In any case, it’s a worthy read if you’re considering AWS.



This post about automation drew my attention. It’s well written and tries to address some of the problems with automation and the general attitude with “automate all things”. However, I don’t think the problem is with automation itself. This goes back to the root problem of complex systems that develop emergent properties, resilience engineering and “black swan” events.  The author himself has a great post on the this topic.

When automating a repetitive task, the chance for error and more imporantly the chance for a disproportionately significant impact is very low. When you’re using automation to walk through a complex tree logic, the impact of an error increases considerably. The problem with automating for rare events that include multiple components are:

  1. Especially as it applies to complex systems, it is very difficult to predict every variation. Inevitably something will be missed.
  2. When your automation didn’t work as expected, the best case scenario is that you didn’t handle a particular condition. Worst case senario is that you’ve introduced another (significant) problem into the environment which exascerbates the original. The result is often a cascading failure or a domino effect. There are hundreds of examples with the Github outage and EC2 outage from last year being just a few of them. In my personal experience, I’ve seen dozens of cases like this.
  3. I would argue that with time the problem often gets worse. As automation logic evolves and gets more complex, you believe that it’s getting better. You start accounting for edge cases, you learn from experience and so on.  Unfortunately, as your timeline moves forward, the chance of a “black swan” event is getting higher and higher. And when it does happen, the imact will be proportionally magnified.

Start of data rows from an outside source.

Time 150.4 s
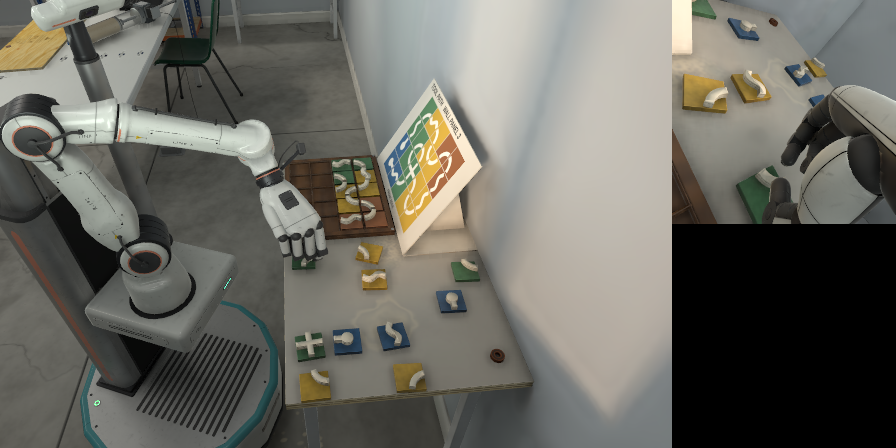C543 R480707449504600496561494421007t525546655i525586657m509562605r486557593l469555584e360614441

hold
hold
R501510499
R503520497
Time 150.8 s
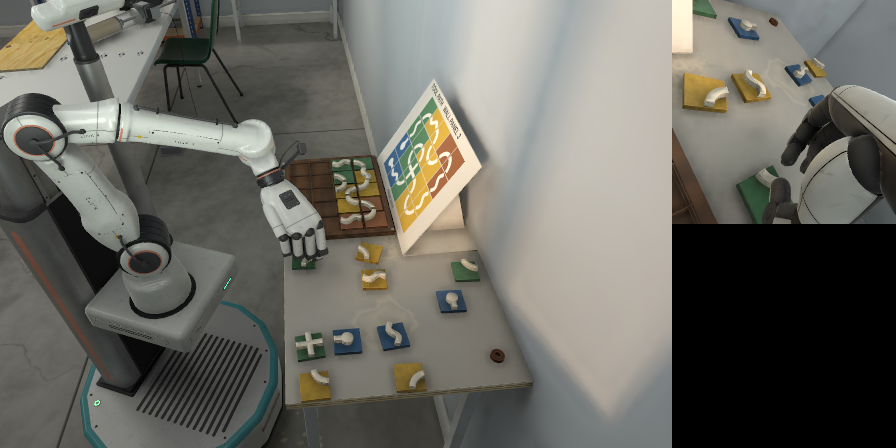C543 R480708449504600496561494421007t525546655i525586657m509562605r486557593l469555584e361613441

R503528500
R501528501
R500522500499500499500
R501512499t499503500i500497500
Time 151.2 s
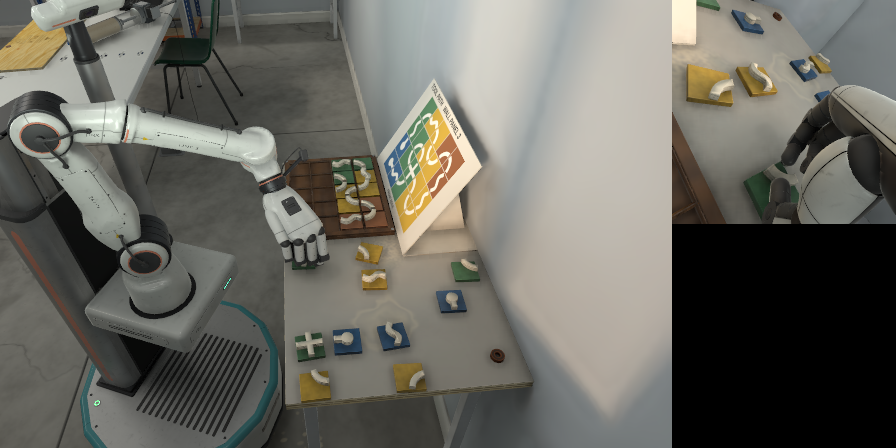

So, I think it’s the wrong way to talk about the problem. Automation is a secondary factor which amplifies existing problems with system complexity. These are some of the guidelines to follow to design around it:

  1. KISS. Can’t say that often enough. Too frequently the architecture discussions start too far down the complexity chain. Desire to do something off the charts on the “wickedly awesome” scale leads down the same path.  If your architecture and processes look like this, then you’re going in the wrong direction.
  2. Hire people who understand systemic thinking.
  3. Compartmenalize your application into self-sustaining tiers. If something fails, try to have enough resiliency to continue operating at reduced capacity/functionality.

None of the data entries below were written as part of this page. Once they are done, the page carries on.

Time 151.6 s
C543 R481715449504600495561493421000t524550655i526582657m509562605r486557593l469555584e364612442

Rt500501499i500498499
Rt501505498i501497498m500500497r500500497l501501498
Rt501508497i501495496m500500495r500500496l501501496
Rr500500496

A couple of relevant articles that are really talking about the same thing:

1. An example from aviation, which has been dealing with complexity and resilience for a long time. The title is very fitting: “Want to build resilience? Kill the Complexity”. Equally applicable in almost every field.

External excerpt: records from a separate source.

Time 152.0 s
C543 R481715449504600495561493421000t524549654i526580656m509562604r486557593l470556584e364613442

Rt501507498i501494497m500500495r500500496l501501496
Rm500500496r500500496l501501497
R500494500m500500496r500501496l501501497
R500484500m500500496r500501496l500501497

2. Architecture of Robust, Evolvable Networks. That’s an abstract and the actual paper is here. He talks about internet as a whole, but smaller networks are often a microcosm of the very same thing.



Cloud & Architectures

This is a great post about how the world of IT is changing. I would somewhat disagree in one area though. I don’t think it’s so black and white between datacenter and “cloud” approaches. Even if you’re running your own metal, it’s still moving in the direction of the cloud. Most organizations, even with their own DCs will still run a hypervisor of some sort and manage their IT infrastructure dynamically via APIs. The question is really going to be whether you’re going to run on a private or a public cloud or a hybrid version.